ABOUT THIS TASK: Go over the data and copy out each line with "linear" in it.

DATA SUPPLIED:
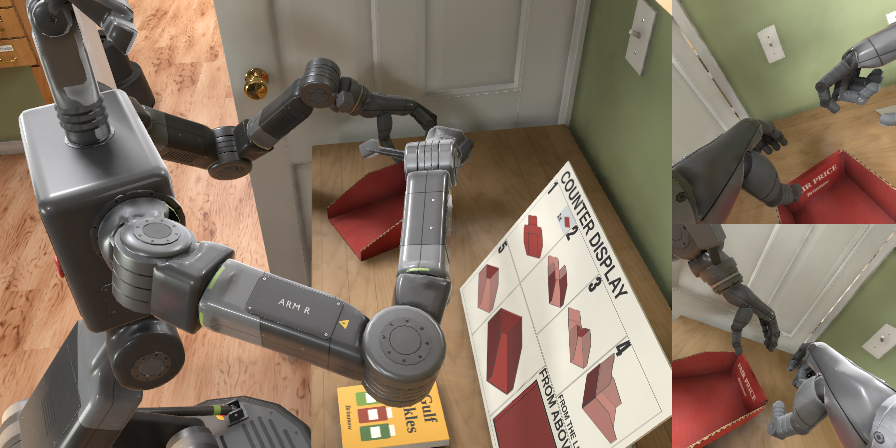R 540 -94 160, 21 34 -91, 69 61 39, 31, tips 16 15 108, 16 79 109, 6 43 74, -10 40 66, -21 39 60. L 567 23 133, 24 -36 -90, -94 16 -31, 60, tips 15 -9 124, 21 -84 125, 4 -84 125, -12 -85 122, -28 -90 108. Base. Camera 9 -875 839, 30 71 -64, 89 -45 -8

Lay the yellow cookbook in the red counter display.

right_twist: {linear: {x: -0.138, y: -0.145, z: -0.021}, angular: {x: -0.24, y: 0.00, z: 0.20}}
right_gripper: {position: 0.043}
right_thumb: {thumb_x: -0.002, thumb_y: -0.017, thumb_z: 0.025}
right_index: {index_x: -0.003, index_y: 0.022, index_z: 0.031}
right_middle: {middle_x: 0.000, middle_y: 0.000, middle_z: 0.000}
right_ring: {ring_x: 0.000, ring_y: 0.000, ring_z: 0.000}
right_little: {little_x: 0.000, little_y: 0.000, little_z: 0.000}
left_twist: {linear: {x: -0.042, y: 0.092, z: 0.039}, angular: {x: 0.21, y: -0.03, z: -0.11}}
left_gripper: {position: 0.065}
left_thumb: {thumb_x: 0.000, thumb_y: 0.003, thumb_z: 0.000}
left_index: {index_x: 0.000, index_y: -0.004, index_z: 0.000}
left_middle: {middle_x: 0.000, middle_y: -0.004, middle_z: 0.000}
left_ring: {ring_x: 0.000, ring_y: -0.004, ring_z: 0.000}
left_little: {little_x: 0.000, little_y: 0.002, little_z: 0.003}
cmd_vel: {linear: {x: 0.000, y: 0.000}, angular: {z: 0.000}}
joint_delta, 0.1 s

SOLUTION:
right_twist: {linear: {x: -0.138, y: -0.145, z: -0.021}, angular: {x: -0.24, y: 0.00, z: 0.20}}
left_twist: {linear: {x: -0.042, y: 0.092, z: 0.039}, angular: {x: 0.21, y: -0.03, z: -0.11}}
cmd_vel: {linear: {x: 0.000, y: 0.000}, angular: {z: 0.000}}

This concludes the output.